Physical Mechanism of Dual-Grounded Trielectrode Plasma Actuator

Abstract

To enhance the performance of a dielectric barrier discharge plasma actuator, a dual-grounded trielectrode plasma actuator, which has an electrically grounded and insulated third electrode on the alternating-current electrode, was suggested. In this research, the discharge structures, body force fields, and flowfield of the conventional dielectric barrier discharge plasma actuator and the dual-grounded trielectrode plasma actuator were investigated with a plasma simulation and a fluid simulation to clarify the performance improvement mechanism of the dual-grounded trielectrode plasma actuator. First, the validity of the simulation results was confirmed by comparing the results between the experiment and the simulation.
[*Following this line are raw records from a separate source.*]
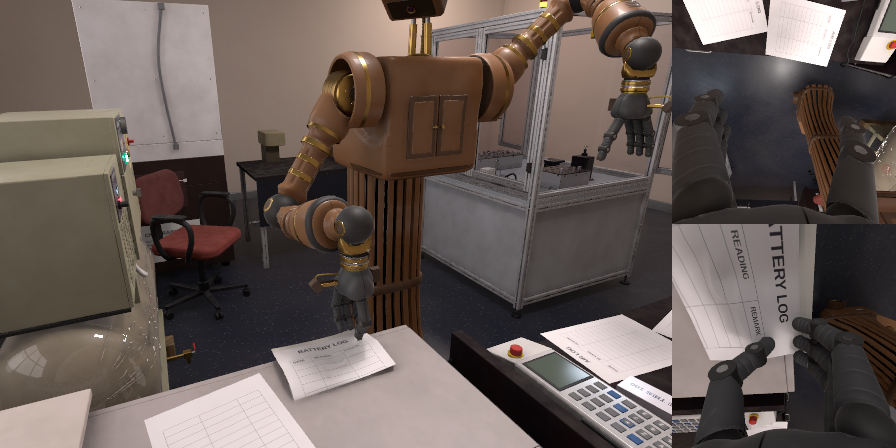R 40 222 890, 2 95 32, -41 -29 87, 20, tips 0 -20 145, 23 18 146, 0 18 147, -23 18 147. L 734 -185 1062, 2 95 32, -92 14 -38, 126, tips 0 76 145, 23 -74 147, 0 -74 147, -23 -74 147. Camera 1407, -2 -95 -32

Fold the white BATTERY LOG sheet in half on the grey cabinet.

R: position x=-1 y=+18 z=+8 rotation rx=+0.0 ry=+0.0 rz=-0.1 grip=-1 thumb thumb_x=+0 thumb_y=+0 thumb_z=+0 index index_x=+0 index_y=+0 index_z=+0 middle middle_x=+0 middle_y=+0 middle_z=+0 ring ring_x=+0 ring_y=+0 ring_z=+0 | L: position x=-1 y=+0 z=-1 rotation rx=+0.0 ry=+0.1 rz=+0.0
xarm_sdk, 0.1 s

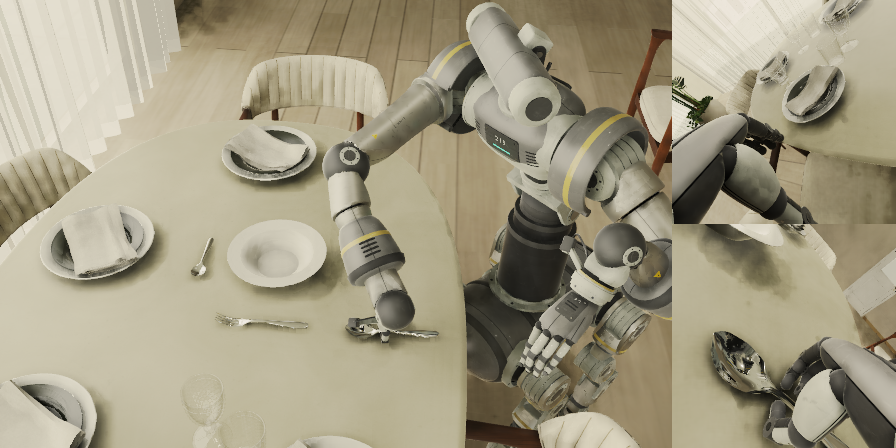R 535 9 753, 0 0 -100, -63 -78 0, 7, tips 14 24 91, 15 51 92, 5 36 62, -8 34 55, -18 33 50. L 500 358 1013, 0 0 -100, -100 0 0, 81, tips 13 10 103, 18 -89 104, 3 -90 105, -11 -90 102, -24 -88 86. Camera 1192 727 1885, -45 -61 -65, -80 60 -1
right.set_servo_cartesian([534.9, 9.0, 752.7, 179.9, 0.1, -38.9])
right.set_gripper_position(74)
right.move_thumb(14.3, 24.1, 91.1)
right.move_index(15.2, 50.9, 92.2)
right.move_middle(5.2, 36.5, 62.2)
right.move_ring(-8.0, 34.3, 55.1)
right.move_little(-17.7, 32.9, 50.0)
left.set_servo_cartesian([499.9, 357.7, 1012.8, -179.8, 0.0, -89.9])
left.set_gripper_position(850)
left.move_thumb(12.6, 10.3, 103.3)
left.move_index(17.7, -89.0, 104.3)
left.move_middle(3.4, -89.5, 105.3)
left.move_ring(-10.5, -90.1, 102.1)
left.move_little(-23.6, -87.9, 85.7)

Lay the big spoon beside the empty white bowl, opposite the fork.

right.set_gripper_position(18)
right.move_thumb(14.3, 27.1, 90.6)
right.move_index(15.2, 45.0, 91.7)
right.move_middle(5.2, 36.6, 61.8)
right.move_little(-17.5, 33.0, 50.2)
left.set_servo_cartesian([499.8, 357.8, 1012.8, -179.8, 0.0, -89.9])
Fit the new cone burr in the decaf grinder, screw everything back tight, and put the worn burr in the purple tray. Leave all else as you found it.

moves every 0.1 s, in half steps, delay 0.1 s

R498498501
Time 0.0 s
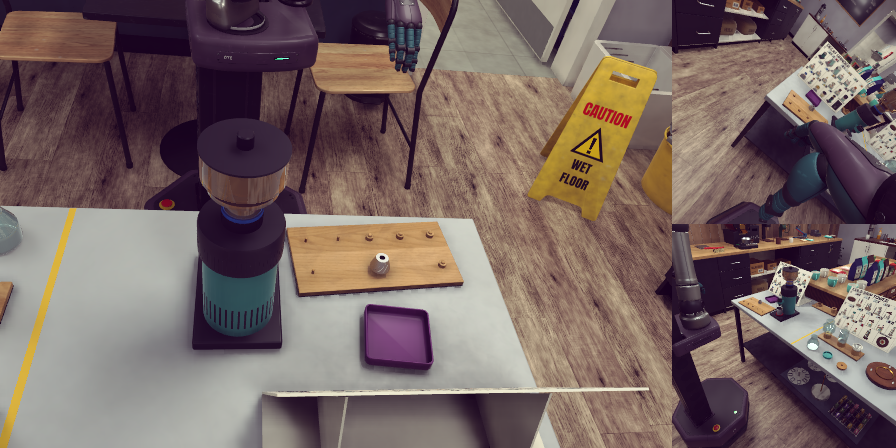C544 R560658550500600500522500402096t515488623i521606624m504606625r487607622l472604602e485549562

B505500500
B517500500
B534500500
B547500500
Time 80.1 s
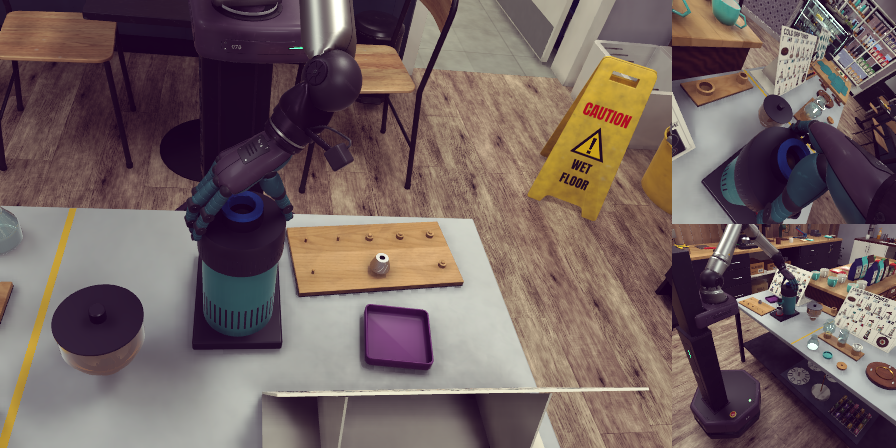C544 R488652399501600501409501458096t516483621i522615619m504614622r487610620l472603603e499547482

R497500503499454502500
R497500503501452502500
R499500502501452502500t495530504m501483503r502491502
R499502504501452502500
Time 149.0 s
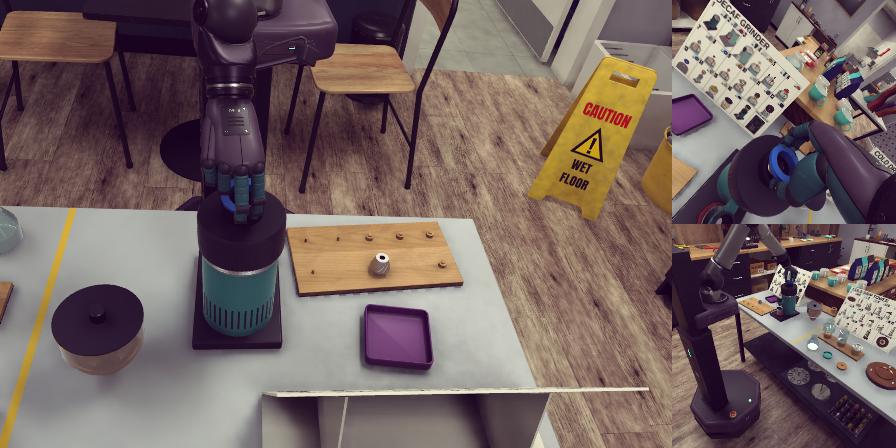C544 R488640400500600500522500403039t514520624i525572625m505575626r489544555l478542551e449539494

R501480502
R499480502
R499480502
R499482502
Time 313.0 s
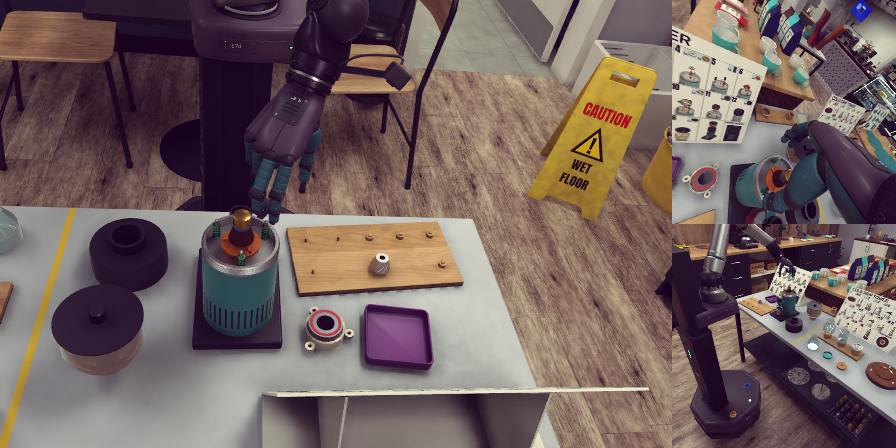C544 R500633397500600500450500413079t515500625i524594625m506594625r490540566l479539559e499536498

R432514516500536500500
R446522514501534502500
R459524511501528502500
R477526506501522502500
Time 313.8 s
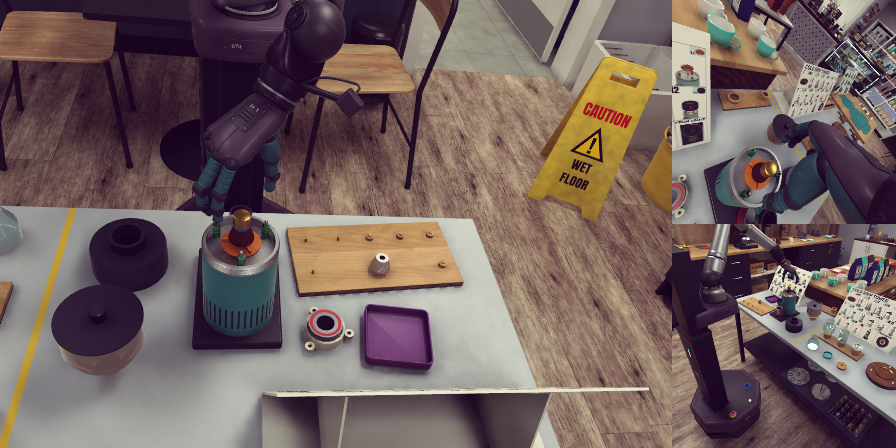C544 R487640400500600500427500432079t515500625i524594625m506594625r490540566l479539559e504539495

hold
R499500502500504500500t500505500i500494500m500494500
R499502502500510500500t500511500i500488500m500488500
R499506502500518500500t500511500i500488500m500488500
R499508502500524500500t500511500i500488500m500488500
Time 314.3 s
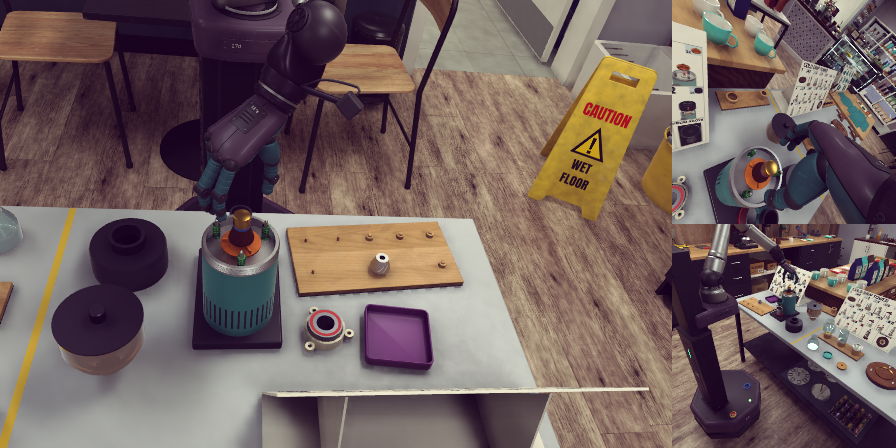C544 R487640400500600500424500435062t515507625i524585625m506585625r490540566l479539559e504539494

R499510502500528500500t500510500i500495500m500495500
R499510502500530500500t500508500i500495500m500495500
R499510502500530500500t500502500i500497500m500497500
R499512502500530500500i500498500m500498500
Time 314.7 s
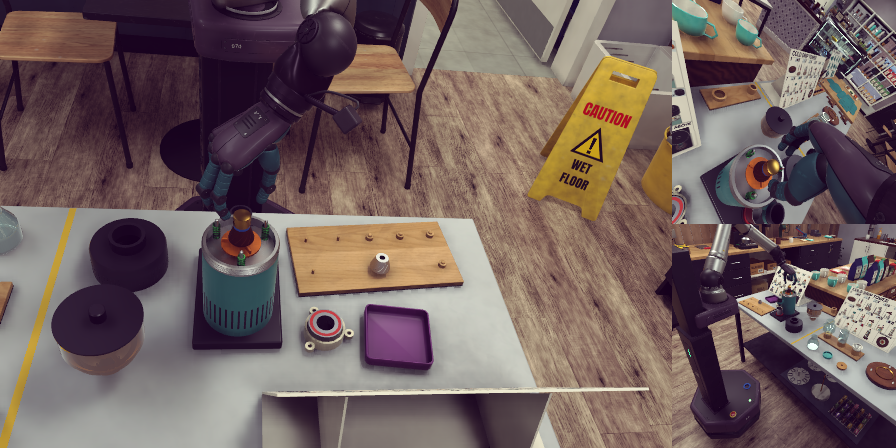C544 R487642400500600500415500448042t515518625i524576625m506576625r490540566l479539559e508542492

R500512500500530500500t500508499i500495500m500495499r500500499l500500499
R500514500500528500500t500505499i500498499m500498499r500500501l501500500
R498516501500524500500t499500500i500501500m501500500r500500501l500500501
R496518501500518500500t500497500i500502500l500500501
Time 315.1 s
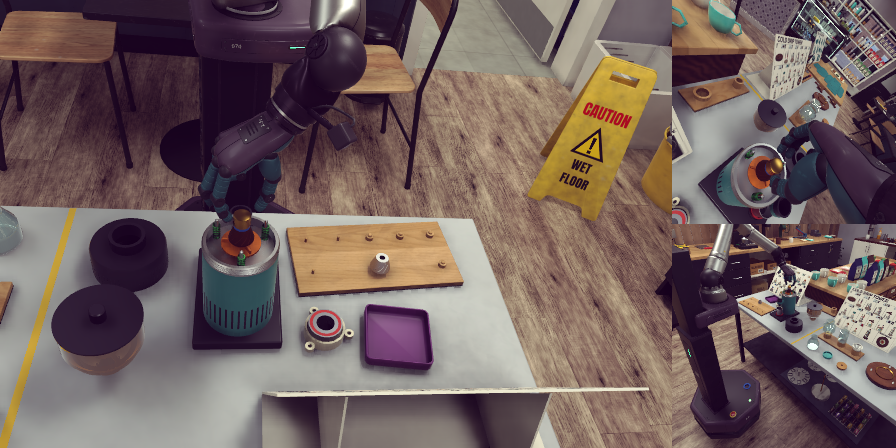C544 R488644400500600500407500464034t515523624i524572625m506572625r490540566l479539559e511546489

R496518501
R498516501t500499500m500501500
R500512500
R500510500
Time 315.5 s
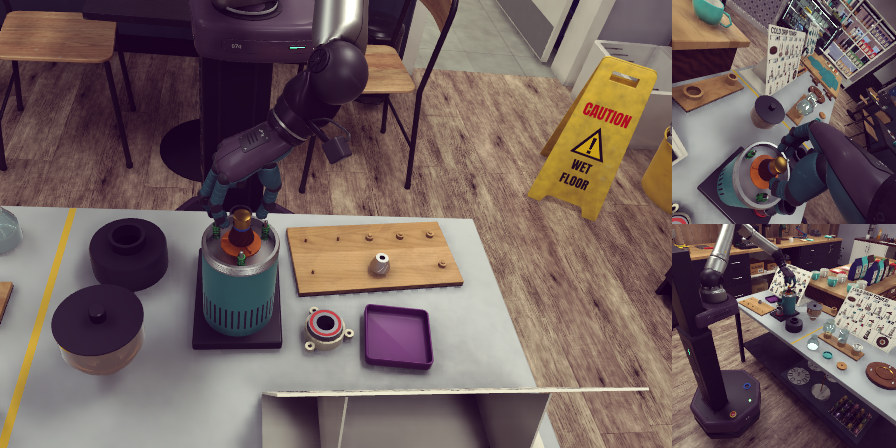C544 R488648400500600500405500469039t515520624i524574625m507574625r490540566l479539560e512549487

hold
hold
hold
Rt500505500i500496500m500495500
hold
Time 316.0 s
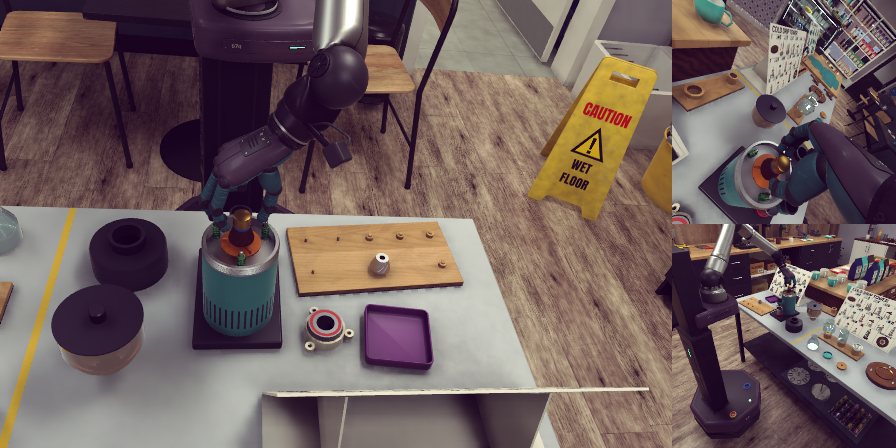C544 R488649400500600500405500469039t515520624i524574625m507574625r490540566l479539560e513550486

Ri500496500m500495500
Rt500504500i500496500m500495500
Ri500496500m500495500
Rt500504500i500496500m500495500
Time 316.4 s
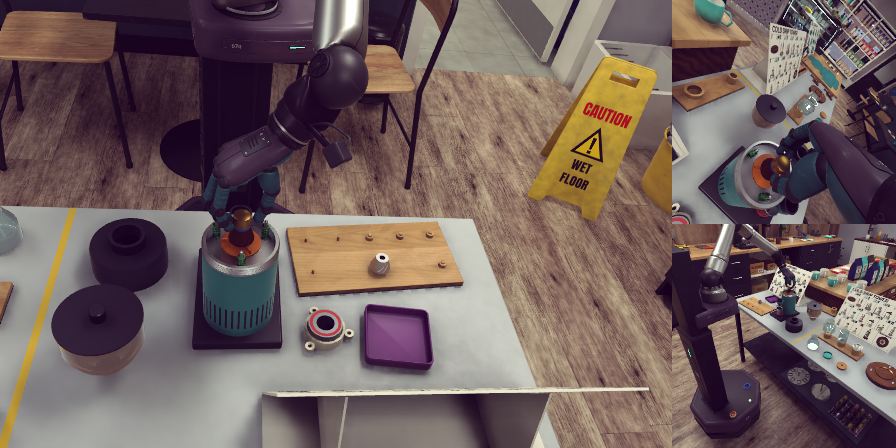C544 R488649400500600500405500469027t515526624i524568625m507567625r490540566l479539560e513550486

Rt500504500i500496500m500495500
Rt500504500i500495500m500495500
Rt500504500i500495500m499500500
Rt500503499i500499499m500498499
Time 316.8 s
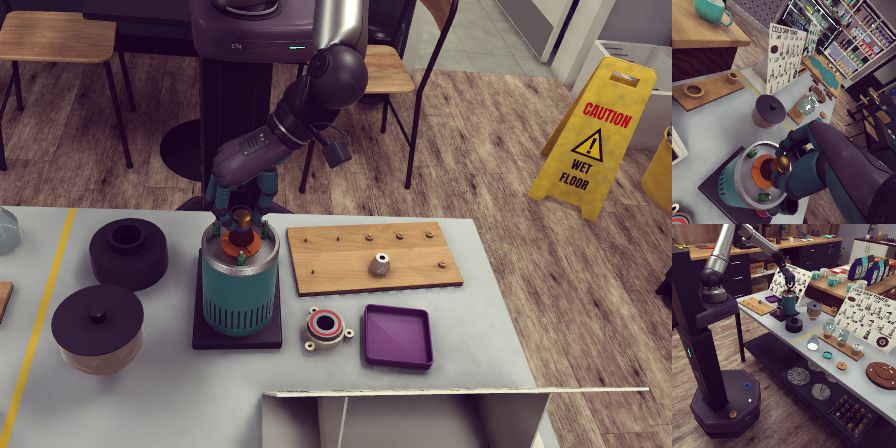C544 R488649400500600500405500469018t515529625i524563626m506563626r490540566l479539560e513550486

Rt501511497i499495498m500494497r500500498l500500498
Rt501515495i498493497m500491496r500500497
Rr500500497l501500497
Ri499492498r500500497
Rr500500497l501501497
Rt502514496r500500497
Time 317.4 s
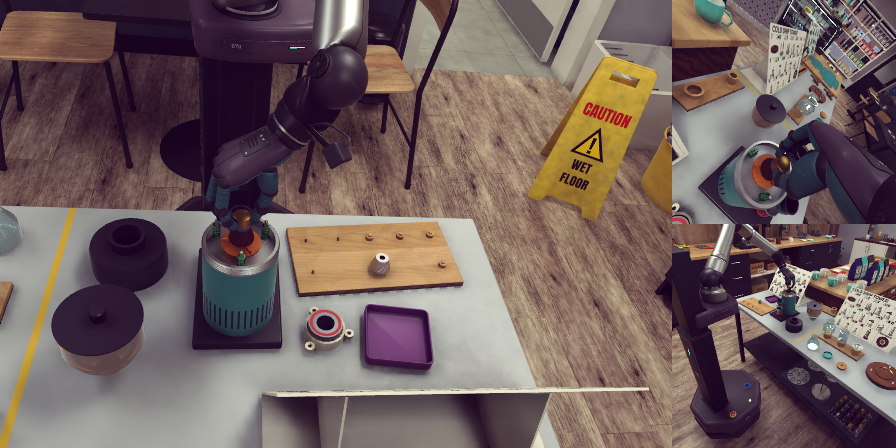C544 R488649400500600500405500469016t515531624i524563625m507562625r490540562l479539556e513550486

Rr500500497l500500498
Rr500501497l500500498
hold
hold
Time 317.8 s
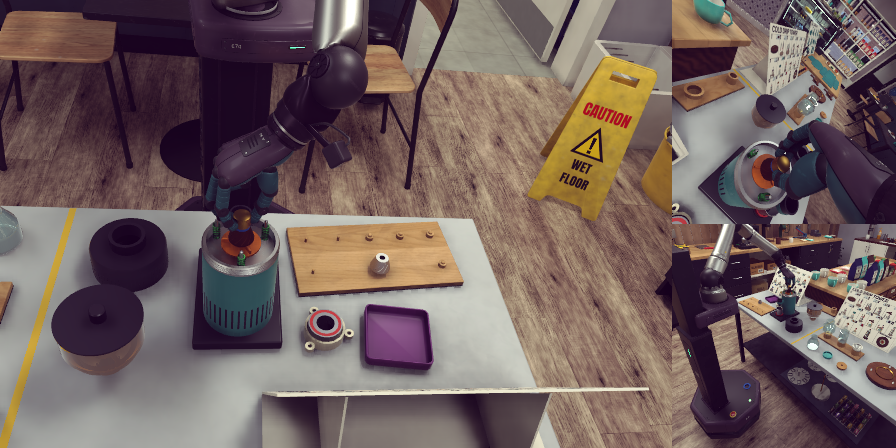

Next, a detailed investigation of the plasma structures, the body force fields, and the flow velocity distributions was conducted. As a result, the following performance improvement mechanism was clarified. The body force generated near the alternating-current electrode edge effectively accelerated the flow. By putting the third electrode close to the alternating-current electrode edge, the plasma generated around the third electrode was supplied to the region near the alternating-current electrode edge, and the body force contributing to the flow acceleration was drastically enhanced. In addition, the vertical expansion of body force also contributed to the performance enhancement. The induced flow became thicker, and the rate of momentum loss by the friction force on the dielectric surface decreased.